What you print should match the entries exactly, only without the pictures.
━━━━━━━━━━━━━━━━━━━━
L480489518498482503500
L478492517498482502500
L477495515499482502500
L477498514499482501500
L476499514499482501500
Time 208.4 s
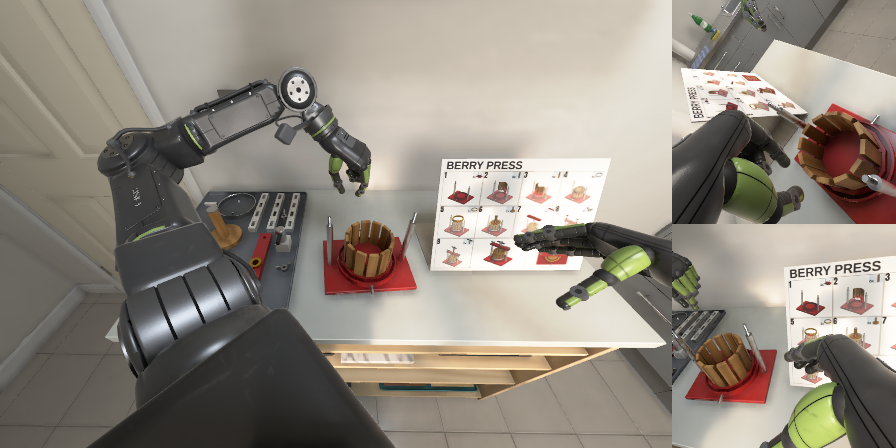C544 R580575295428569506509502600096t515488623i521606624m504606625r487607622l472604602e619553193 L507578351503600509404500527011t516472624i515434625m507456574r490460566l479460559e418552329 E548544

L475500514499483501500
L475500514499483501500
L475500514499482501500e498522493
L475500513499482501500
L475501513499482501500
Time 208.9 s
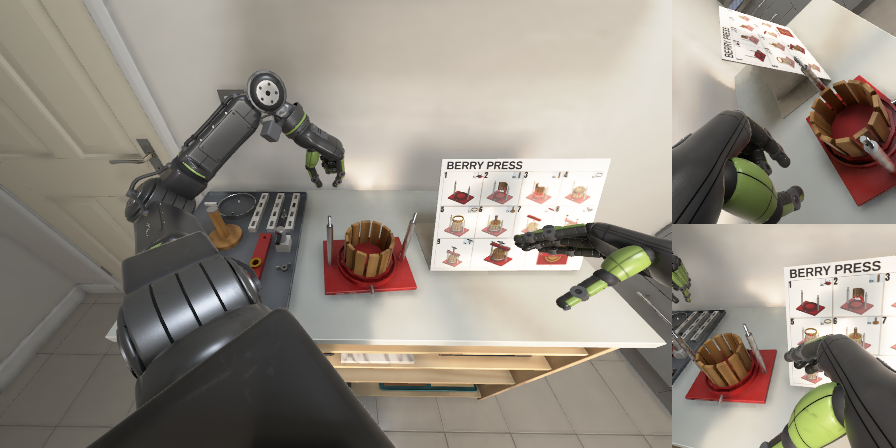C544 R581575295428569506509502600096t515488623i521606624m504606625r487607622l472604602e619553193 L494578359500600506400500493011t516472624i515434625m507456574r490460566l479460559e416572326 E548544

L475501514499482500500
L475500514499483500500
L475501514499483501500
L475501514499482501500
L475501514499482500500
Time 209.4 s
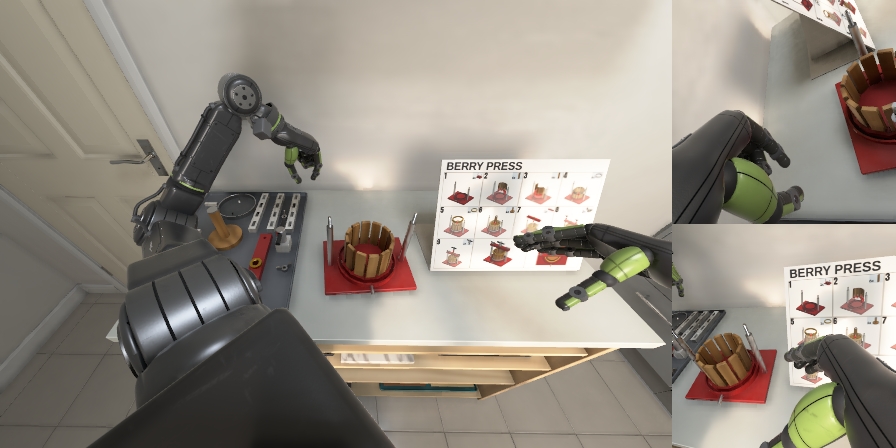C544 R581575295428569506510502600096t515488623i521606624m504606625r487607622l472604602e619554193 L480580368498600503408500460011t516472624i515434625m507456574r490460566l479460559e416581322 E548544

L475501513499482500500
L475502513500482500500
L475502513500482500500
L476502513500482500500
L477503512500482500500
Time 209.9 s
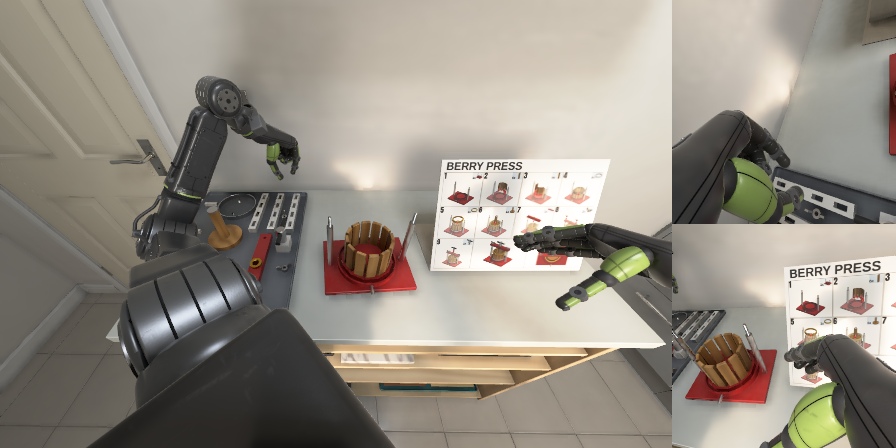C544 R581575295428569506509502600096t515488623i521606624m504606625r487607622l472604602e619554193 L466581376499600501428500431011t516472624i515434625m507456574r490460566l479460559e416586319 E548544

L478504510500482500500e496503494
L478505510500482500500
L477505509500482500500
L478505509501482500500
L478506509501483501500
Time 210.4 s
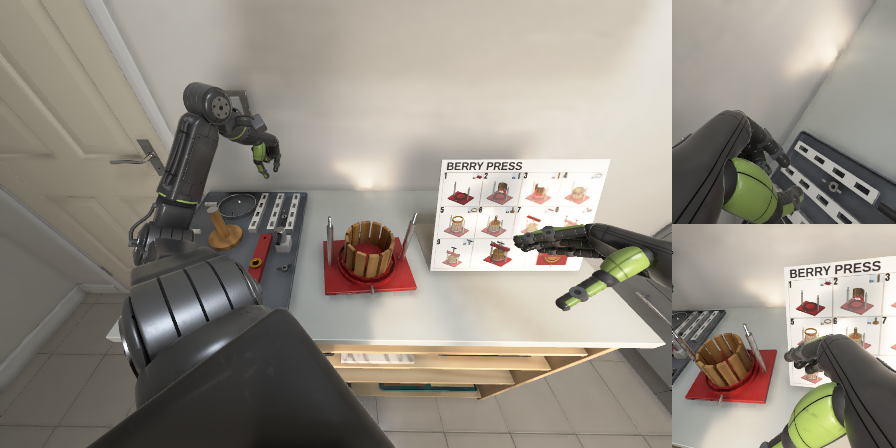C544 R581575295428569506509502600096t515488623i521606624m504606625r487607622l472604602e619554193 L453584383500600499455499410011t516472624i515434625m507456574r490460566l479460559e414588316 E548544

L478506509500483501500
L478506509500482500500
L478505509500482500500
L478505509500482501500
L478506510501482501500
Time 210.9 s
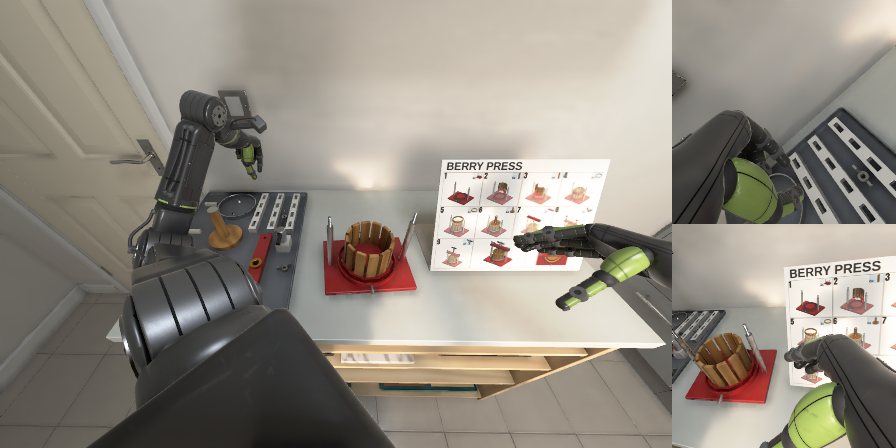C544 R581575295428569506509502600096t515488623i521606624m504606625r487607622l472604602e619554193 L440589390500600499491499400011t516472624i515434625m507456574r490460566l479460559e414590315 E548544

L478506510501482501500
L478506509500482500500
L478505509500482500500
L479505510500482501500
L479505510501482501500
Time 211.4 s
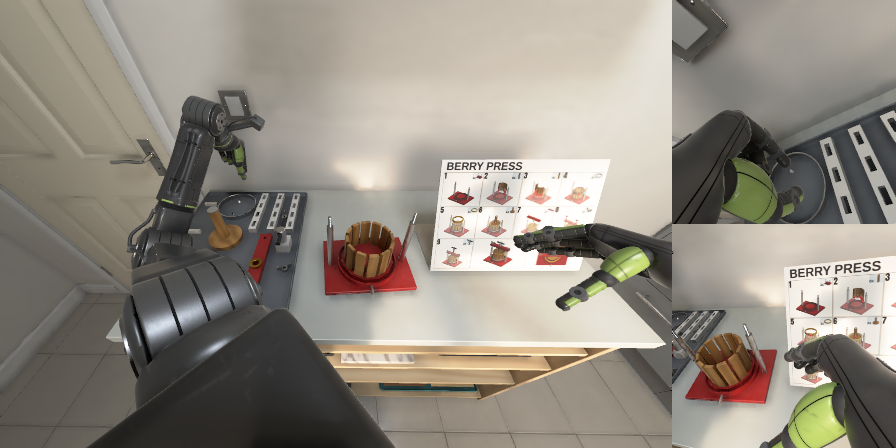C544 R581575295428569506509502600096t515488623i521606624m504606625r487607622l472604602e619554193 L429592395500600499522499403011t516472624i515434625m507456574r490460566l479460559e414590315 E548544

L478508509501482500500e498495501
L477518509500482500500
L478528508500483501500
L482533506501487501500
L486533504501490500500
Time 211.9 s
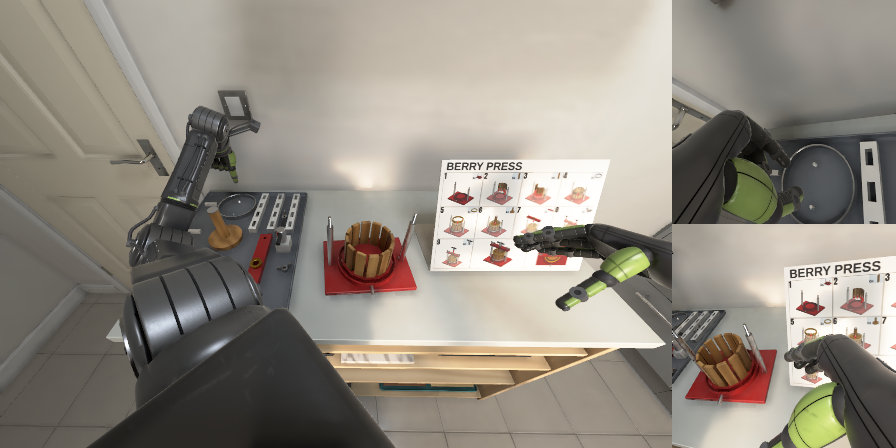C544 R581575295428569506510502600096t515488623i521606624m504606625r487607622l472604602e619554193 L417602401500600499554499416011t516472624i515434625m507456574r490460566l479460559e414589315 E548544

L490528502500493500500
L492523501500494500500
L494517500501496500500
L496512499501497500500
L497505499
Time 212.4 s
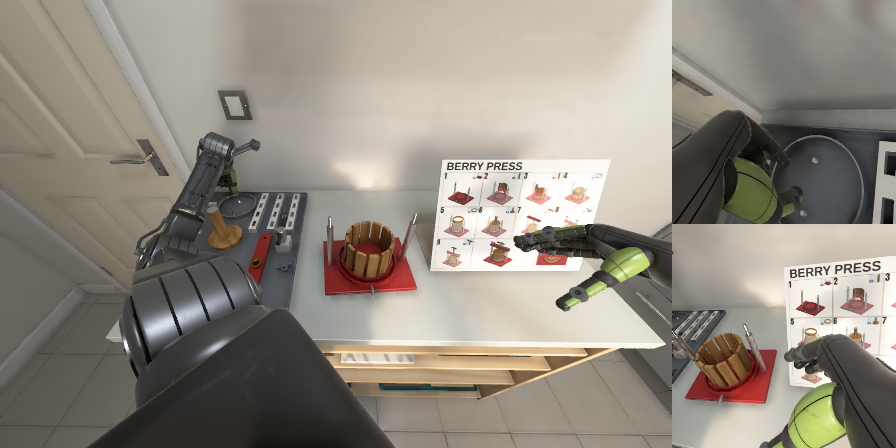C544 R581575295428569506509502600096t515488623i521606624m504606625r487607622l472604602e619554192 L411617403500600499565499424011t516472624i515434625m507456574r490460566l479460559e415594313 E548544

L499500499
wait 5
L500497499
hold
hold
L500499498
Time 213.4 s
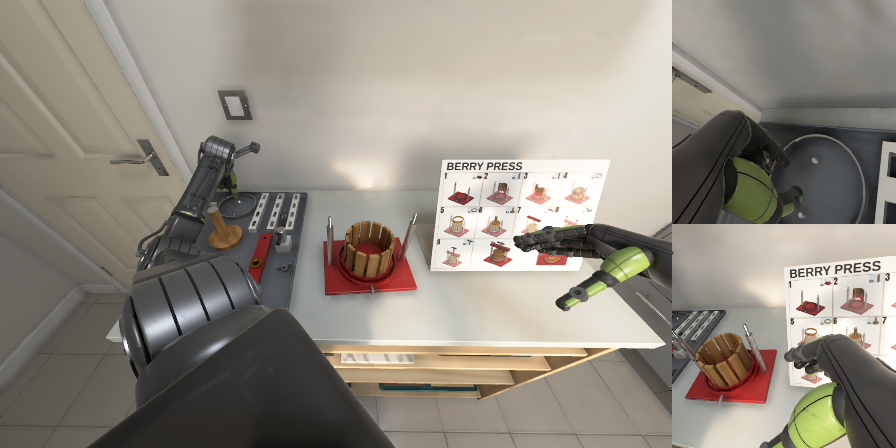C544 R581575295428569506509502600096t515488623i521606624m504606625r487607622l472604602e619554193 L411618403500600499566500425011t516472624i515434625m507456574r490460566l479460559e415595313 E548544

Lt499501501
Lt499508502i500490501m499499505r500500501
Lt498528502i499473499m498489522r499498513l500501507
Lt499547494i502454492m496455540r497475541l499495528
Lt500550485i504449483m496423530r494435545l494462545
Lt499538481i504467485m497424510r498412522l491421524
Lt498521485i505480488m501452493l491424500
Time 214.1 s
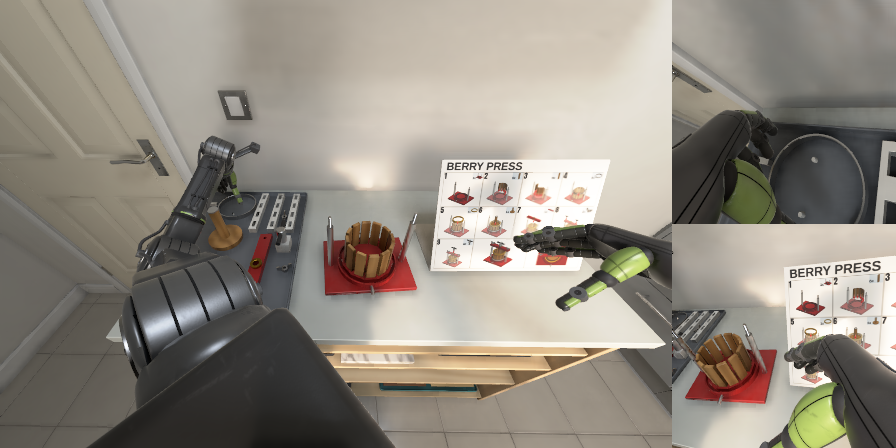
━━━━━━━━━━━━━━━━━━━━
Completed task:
L480489518498482503500
L478492517498482502500
L477495515499482502500
L477498514499482501500
L476499514499482501500
Time 208.4 s
C544 R580575295428569506509502600096t515488623i521606624m504606625r487607622l472604602e619553193 L507578351503600509404500527011t516472624i515434625m507456574r490460566l479460559e418552329 E548544

L475500514499483501500
L475500514499483501500
L475500514499482501500e498522493
L475500513499482501500
L475501513499482501500
Time 208.9 s
C544 R581575295428569506509502600096t515488623i521606624m504606625r487607622l472604602e619553193 L494578359500600506400500493011t516472624i515434625m507456574r490460566l479460559e416572326 E548544

L475501514499482500500
L475500514499483500500
L475501514499483501500
L475501514499482501500
L475501514499482500500
Time 209.4 s
C544 R581575295428569506510502600096t515488623i521606624m504606625r487607622l472604602e619554193 L480580368498600503408500460011t516472624i515434625m507456574r490460566l479460559e416581322 E548544

L475501513499482500500
L475502513500482500500
L475502513500482500500
L476502513500482500500
L477503512500482500500
Time 209.9 s
C544 R581575295428569506509502600096t515488623i521606624m504606625r487607622l472604602e619554193 L466581376499600501428500431011t516472624i515434625m507456574r490460566l479460559e416586319 E548544

L478504510500482500500e496503494
L478505510500482500500
L477505509500482500500
L478505509501482500500
L478506509501483501500
Time 210.4 s
C544 R581575295428569506509502600096t515488623i521606624m504606625r487607622l472604602e619554193 L453584383500600499455499410011t516472624i515434625m507456574r490460566l479460559e414588316 E548544

L478506509500483501500
L478506509500482500500
L478505509500482500500
L478505509500482501500
L478506510501482501500
Time 210.9 s
C544 R581575295428569506509502600096t515488623i521606624m504606625r487607622l472604602e619554193 L440589390500600499491499400011t516472624i515434625m507456574r490460566l479460559e414590315 E548544

L478506510501482501500
L478506509500482500500
L478505509500482500500
L479505510500482501500
L479505510501482501500
Time 211.4 s
C544 R581575295428569506509502600096t515488623i521606624m504606625r487607622l472604602e619554193 L429592395500600499522499403011t516472624i515434625m507456574r490460566l479460559e414590315 E548544

L478508509501482500500e498495501
L477518509500482500500
L478528508500483501500
L482533506501487501500
L486533504501490500500
Time 211.9 s
C544 R581575295428569506510502600096t515488623i521606624m504606625r487607622l472604602e619554193 L417602401500600499554499416011t516472624i515434625m507456574r490460566l479460559e414589315 E548544

L490528502500493500500
L492523501500494500500
L494517500501496500500
L496512499501497500500
L497505499
Time 212.4 s
C544 R581575295428569506509502600096t515488623i521606624m504606625r487607622l472604602e619554192 L411617403500600499565499424011t516472624i515434625m507456574r490460566l479460559e415594313 E548544

L499500499
wait 5
L500497499
hold
hold
L500499498
Time 213.4 s
C544 R581575295428569506509502600096t515488623i521606624m504606625r487607622l472604602e619554193 L411618403500600499566500425011t516472624i515434625m507456574r490460566l479460559e415595313 E548544

Lt499501501
Lt499508502i500490501m499499505r500500501
Lt498528502i499473499m498489522r499498513l500501507
Lt499547494i502454492m496455540r497475541l499495528
Lt500550485i504449483m496423530r494435545l494462545
Lt499538481i504467485m497424510r498412522l491421524
Lt498521485i505480488m501452493l491424500
Time 214.1 s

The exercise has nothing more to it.